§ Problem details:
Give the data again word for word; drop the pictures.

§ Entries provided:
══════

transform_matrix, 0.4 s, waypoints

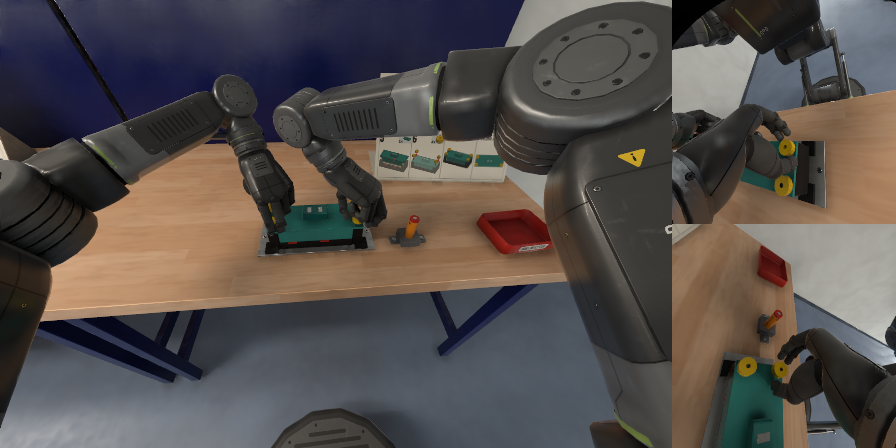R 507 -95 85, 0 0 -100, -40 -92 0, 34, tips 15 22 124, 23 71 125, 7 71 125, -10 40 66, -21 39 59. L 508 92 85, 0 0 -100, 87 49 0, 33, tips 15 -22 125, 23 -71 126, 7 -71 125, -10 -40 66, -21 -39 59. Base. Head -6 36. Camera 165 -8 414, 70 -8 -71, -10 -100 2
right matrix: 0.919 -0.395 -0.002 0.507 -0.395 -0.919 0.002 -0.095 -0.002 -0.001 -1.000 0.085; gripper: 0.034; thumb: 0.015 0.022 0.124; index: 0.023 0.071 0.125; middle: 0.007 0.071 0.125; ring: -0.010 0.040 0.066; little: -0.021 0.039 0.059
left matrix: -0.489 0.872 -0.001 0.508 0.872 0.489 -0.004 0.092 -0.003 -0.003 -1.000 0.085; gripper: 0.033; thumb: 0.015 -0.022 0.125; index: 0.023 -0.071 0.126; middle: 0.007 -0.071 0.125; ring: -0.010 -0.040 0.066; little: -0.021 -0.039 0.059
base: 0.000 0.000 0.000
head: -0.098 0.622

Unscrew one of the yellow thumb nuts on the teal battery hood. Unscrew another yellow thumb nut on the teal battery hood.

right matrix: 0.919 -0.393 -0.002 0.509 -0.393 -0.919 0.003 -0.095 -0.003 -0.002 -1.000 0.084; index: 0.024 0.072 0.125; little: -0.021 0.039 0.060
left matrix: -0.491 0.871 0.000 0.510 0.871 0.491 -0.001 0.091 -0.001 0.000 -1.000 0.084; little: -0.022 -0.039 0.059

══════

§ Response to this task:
transform_matrix, 0.4 s, waypoints

R 507 -95 85, 0 0 -100, -40 -92 0, 34, tips 15 22 124, 23 71 125, 7 71 125, -10 40 66, -21 39 59. L 508 92 85, 0 0 -100, 87 49 0, 33, tips 15 -22 125, 23 -71 126, 7 -71 125, -10 -40 66, -21 -39 59. Base. Head -6 36. Camera 165 -8 414, 70 -8 -71, -10 -100 2
right matrix: 0.919 -0.395 -0.002 0.507 -0.395 -0.919 0.002 -0.095 -0.002 -0.001 -1.000 0.085; gripper: 0.034; thumb: 0.015 0.022 0.124; index: 0.023 0.071 0.125; middle: 0.007 0.071 0.125; ring: -0.010 0.040 0.066; little: -0.021 0.039 0.059
left matrix: -0.489 0.872 -0.001 0.508 0.872 0.489 -0.004 0.092 -0.003 -0.003 -1.000 0.085; gripper: 0.033; thumb: 0.015 -0.022 0.125; index: 0.023 -0.071 0.126; middle: 0.007 -0.071 0.125; ring: -0.010 -0.040 0.066; little: -0.021 -0.039 0.059
base: 0.000 0.000 0.000
head: -0.098 0.622

Unscrew one of the yellow thumb nuts on the teal battery hood. Unscrew another yellow thumb nut on the teal battery hood.

right matrix: 0.919 -0.393 -0.002 0.509 -0.393 -0.919 0.003 -0.095 -0.003 -0.002 -1.000 0.084; index: 0.024 0.072 0.125; little: -0.021 0.039 0.060
left matrix: -0.491 0.871 0.000 0.510 0.871 0.491 -0.001 0.091 -0.001 0.000 -1.000 0.084; little: -0.022 -0.039 0.059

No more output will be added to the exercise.